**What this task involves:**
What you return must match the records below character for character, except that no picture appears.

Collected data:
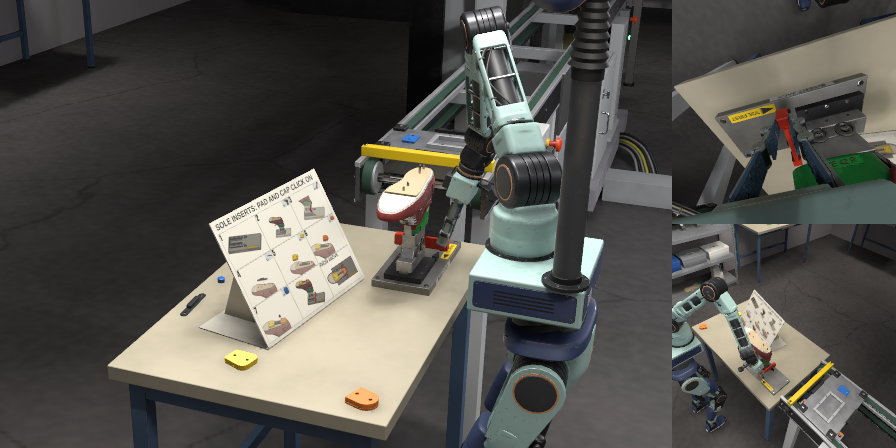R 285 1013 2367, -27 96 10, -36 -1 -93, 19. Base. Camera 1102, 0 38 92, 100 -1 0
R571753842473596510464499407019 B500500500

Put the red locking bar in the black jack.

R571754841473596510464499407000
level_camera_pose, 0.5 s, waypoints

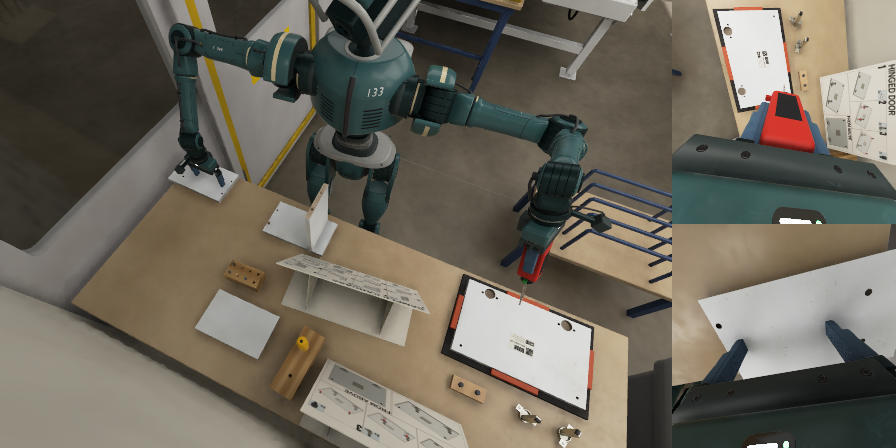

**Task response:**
R 285 1013 2367, -27 96 10, -36 -1 -93, 19. Base. Camera 1102, 0 38 92, 100 -1 0
R571753842473596510464499407019 B500500500

Put the red locking bar in the black jack.

R571754841473596510464499407000
level_camera_pose, 0.5 s, waypoints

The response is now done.